Section B: Answer ALL the Questions (5 marks each)

1. Briefly describe the steps involved in the conversion of the simple Michaelis-Menten kinetics
equation to Eadie-Hofstee equation.
2. Draw a well-labeled reaction scheme to explain non-competitive inhibition.
3. By the aid of a reaction scheme, explain the effects of pH on enzyme activity.
4. Explain the detoxification of nitric oxide (NO) in blood and muscle
5. Identify the various types of enzyme regulation mechanisms
6. Explain mathematically two situations which convert the symmetry/Monod-Wyman-Changeux
(MWC) model equation to that of a rectangular hyperbola.
7. Explain the use of asparaginase in managing some cancers.

Section C: Answer TWO Questions (10 marks each)

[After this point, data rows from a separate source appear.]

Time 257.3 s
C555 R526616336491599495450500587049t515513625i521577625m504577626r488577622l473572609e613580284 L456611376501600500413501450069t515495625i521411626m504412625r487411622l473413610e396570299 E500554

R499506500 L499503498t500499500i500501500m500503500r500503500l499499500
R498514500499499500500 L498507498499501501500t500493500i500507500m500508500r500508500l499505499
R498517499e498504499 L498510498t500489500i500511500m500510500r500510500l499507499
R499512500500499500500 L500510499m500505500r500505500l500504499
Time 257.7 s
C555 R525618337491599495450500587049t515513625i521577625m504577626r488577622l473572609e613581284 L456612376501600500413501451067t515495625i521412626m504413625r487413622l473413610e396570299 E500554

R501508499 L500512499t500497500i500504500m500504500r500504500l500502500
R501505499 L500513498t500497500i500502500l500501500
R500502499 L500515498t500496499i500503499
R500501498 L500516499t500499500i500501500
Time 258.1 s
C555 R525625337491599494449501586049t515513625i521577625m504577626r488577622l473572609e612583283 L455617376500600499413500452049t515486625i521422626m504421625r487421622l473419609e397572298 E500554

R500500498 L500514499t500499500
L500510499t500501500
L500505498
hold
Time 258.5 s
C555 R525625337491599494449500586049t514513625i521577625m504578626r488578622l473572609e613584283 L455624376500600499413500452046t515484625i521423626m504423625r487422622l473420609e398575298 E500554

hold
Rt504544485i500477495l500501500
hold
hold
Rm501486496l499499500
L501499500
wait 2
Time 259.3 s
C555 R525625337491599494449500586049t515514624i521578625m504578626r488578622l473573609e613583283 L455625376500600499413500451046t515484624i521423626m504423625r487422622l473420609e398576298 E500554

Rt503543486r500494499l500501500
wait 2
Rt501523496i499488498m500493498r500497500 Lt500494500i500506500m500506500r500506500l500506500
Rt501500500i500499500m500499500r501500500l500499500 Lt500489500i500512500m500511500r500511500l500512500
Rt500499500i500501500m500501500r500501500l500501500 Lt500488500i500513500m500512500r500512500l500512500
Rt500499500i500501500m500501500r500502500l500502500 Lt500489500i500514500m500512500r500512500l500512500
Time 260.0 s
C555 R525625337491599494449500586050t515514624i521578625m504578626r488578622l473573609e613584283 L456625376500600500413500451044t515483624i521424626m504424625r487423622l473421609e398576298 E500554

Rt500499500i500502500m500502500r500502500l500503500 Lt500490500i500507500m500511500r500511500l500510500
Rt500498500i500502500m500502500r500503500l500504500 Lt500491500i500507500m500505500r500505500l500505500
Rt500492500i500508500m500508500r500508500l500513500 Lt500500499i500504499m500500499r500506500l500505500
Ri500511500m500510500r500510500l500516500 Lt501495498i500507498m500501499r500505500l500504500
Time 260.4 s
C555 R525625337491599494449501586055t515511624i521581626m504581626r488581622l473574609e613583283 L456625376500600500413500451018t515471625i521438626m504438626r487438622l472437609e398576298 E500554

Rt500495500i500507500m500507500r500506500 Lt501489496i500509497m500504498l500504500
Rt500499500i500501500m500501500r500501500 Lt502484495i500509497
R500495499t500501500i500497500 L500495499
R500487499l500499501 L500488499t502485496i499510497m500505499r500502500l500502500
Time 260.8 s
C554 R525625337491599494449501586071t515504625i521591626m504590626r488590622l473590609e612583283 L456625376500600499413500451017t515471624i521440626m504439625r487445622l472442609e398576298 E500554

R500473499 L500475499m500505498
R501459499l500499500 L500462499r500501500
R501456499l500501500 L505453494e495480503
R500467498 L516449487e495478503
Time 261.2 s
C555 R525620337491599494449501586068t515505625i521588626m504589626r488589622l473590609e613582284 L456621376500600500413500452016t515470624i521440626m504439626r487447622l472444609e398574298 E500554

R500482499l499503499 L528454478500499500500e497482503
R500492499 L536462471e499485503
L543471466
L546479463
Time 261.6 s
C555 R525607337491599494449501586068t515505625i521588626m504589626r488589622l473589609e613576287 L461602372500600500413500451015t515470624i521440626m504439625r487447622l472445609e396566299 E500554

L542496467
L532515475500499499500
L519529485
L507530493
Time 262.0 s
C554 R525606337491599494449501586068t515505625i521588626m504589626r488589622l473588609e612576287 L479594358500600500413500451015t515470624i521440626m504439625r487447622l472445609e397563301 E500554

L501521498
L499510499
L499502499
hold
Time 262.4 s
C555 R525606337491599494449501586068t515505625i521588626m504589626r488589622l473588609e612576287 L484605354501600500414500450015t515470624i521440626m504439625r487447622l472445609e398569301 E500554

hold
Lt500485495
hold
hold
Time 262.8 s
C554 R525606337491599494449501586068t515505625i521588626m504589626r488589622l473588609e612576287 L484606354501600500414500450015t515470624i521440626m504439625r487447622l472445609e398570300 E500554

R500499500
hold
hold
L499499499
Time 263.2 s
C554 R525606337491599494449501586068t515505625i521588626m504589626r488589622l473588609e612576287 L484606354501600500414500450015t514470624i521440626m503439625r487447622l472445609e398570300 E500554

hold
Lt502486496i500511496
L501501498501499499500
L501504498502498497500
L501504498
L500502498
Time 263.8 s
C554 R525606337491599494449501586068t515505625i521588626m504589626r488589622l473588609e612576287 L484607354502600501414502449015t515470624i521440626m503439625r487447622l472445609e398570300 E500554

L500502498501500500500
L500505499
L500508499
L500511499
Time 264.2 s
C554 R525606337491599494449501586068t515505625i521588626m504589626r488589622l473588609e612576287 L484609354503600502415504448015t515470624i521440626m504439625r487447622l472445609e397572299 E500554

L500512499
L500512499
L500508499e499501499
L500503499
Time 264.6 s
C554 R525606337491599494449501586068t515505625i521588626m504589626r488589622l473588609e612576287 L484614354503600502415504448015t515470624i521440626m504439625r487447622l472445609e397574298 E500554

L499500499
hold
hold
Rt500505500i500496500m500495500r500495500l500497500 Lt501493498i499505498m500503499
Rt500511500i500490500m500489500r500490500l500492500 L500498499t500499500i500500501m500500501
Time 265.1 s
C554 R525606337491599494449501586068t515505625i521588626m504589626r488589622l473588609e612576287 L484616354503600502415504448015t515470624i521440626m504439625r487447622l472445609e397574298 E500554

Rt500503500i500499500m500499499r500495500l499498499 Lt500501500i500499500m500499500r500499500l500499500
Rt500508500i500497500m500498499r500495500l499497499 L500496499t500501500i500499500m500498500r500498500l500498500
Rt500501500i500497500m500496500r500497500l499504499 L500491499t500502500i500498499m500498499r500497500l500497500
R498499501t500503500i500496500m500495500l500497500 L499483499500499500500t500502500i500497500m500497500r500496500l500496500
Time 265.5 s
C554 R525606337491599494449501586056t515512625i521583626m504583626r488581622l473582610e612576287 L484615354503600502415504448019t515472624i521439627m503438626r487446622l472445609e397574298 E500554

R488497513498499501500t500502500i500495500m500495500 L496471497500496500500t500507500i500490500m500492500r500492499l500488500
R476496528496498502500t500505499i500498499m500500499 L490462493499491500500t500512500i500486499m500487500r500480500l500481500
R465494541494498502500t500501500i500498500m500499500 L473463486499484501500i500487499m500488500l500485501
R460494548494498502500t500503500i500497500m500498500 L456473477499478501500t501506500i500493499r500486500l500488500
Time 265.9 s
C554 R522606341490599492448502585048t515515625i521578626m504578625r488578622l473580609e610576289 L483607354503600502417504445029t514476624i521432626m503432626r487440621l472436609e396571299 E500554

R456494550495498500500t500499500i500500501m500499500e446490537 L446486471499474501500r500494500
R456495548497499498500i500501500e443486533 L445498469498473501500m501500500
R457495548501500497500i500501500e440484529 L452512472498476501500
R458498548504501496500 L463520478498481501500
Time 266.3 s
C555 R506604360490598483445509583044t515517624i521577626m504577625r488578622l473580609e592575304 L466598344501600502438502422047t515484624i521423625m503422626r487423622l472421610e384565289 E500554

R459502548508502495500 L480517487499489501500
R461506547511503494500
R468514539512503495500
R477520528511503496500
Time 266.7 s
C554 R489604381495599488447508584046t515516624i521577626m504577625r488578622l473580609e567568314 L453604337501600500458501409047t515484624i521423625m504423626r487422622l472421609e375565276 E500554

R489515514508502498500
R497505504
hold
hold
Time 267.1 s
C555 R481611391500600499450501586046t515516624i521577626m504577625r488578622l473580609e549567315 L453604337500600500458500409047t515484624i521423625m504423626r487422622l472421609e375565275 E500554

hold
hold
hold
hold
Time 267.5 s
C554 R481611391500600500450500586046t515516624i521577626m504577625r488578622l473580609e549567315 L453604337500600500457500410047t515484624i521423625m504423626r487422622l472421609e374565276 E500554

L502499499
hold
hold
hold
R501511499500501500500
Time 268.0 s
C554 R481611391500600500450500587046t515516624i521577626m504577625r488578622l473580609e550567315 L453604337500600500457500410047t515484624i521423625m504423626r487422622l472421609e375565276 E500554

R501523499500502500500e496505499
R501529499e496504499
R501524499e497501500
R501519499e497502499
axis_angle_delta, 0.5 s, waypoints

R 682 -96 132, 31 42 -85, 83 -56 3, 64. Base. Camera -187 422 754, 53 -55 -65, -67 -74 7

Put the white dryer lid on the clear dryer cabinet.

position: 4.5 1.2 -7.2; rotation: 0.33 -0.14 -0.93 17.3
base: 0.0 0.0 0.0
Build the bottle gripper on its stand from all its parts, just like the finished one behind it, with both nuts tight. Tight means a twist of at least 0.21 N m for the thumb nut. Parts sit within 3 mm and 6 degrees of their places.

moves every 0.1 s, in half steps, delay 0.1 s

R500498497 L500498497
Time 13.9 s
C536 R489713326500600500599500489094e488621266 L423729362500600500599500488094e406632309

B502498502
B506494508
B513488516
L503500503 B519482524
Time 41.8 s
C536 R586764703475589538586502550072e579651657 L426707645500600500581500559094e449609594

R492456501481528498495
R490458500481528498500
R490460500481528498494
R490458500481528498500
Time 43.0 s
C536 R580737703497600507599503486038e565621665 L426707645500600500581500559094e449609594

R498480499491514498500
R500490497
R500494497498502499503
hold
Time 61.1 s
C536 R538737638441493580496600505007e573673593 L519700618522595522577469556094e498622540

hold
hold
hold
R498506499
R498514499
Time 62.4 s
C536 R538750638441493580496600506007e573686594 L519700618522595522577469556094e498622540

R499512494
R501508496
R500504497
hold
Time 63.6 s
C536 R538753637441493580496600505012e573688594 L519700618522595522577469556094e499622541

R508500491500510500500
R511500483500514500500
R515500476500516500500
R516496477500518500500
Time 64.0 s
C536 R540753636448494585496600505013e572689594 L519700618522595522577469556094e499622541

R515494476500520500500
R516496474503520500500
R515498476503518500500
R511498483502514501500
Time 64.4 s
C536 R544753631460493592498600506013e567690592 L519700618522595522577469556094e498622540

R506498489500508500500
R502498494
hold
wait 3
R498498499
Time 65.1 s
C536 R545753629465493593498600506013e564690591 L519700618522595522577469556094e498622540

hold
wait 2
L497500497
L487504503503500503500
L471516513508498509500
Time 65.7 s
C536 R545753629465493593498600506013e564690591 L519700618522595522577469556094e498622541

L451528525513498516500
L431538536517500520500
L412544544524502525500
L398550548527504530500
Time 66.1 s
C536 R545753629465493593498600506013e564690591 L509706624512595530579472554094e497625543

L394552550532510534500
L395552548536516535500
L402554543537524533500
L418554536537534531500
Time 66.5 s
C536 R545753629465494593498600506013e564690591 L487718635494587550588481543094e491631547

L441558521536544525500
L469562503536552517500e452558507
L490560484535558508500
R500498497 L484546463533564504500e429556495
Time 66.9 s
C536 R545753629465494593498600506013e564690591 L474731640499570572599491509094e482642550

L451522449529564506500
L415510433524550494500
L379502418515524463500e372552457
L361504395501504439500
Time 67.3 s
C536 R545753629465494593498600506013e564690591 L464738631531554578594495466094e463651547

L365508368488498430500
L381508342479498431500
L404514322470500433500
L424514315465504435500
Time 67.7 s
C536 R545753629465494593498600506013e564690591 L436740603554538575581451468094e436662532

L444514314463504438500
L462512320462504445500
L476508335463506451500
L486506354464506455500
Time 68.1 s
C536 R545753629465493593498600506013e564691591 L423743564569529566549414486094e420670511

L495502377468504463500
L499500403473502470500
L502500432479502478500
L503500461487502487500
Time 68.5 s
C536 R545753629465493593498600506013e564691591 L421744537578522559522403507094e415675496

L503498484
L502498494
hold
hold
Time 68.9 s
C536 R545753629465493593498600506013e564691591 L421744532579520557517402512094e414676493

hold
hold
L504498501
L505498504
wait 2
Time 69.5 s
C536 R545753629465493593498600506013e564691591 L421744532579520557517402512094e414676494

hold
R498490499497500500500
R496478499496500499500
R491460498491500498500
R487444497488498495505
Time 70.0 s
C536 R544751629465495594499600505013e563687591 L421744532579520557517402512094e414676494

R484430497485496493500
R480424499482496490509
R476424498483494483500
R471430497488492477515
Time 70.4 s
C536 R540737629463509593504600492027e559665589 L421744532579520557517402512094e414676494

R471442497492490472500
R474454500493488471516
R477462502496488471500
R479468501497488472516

1. Describe briefly one mathematical model that explains cooperative binding of ligands to
proteins with multiple binding sites.
2. (a) Describe the use of an enzyme as a meat tenderizing agent
(b) Draw a reaction scheme to represent the conversion of pyruvate to lactate by lactate
dehydrogenase.
3. Describe the use of dehydrogenases in metabolite assays.
4. Write briefly on the Ping-Pong reaction mechanism.